How to increase cardio

Today I got some awesome cardio on my chest and ab session and felt compelled to write an article about cardio. It was very hard work and I am grateful to have explored the will to get through it. I feel like a million bucks beat up and I feel great! I hope my ice machine is working.

It is important to cardiovascular endurance. Your strength and big muscles mean nothing if you can not take advantage of them for more than 10 seconds at a time. Cardiovascular endurance is mainly related to the health of the lungs and heart. You can improve your heart health by making a number of high intensity exercises that get your heart rate going for a long time. When you start to increase your cardio, heart rate will fall as well as blood pressure. Remember that when you start exercise routine not just jump into it. Going into it without a plan or give it all or nothing right can lead to injury, you can get tired and / or boredom, causing you to burn out quickly.

How To Increase cardio

1. Select some exercises you want to do. There are several exercises that are great for increasing cardiovascular endurance. Running, hiking, swimming, biking, and even dance will improve cardiovascular endurance, over time. It is also possible to mix different types of exercises to get more variety of endurance training, and ultimately keep you from getting bored.

2. Move to life at a pace that is comfortable to you. Gradually increase the amount of hours and days that you consume. If you are just getting into exercise, not more than 30 minutes a day, or it can cause you to stop. Remember that you probably need to exercise the most when you do not want to do it. Be sure to push yourself while still making time for rest. Try to exercise every other day at first, this will give you a day of rest after exercise. After you start to get more comfortable with the exercise increase the amount of time or distance gradually.

3. Increase speed or effort your exercise.
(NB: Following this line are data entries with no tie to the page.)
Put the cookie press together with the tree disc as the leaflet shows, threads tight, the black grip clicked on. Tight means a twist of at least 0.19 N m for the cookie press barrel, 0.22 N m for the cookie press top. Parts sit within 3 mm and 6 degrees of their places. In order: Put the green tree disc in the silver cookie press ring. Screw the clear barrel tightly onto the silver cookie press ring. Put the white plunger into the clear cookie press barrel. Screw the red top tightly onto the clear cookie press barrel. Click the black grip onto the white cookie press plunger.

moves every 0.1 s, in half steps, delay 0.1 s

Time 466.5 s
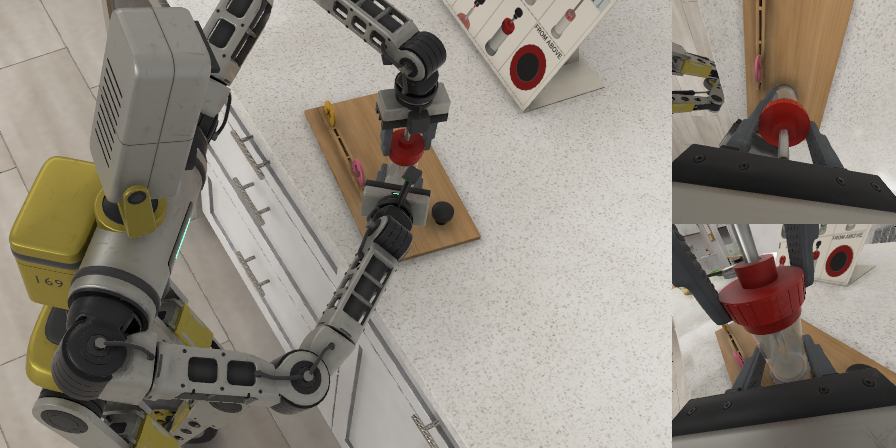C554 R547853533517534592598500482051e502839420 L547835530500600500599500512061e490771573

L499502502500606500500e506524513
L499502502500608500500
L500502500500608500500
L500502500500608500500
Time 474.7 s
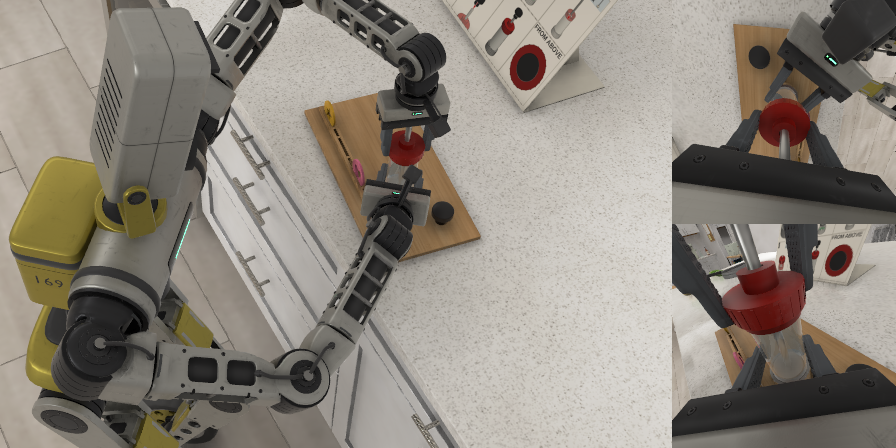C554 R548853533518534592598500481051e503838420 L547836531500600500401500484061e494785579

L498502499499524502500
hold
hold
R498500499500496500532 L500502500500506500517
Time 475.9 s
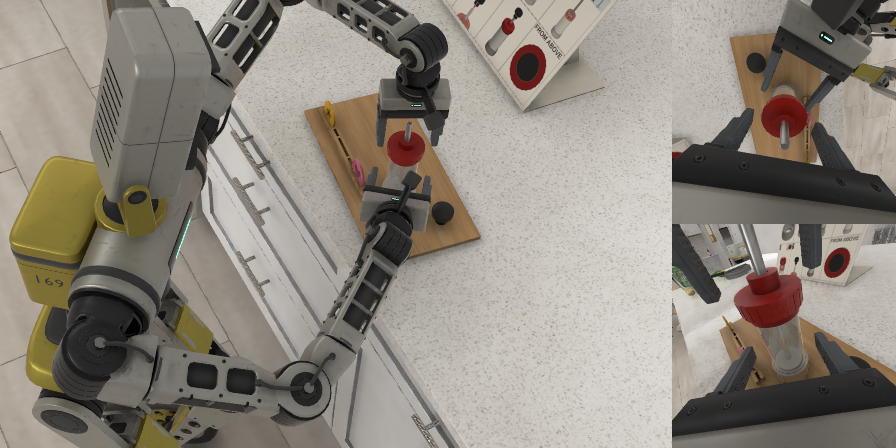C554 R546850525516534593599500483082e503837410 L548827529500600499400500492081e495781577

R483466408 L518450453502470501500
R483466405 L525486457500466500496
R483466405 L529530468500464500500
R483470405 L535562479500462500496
When you start to get a little more comfortable with the exercise and it’s getting easier, it’s time to go harder.

4. Make other types of exercise or activity. It is a good idea to do another exercise once or twice a week. For example, if you run first and foremost, you can bike instead of running several times a week. This can help you get bored and may bring some excitement in your life. I enjoy going to switch between mountain biking & hiking on weekends.

5. Evaluate your progress after you’ve been practicing for a week. Think about how much your endurance has improved, and how much better you can find. I recommend keeping a workout log. In the log you can monitor the amount of time / distance you went every day and how you feel. This is awesome because you will have an immediate reference point for your current level of fitness.

6. Bring a friend with you! Show partners are great for accountability and motivation when things get tough, especially when you get discouraged. There have actually been studies that prove that people who exercise with a partner tend to exercise at a higher intensity. This will cause you to burn more calories, get your heart rate up higher and dig deep enough to push yourself that extra step needed to constantly see the progress.

Alright, it’s going to do it for this. I hope you found this article useful, and if so, leave me a comment telling what part you found to be most useful. See you around the site.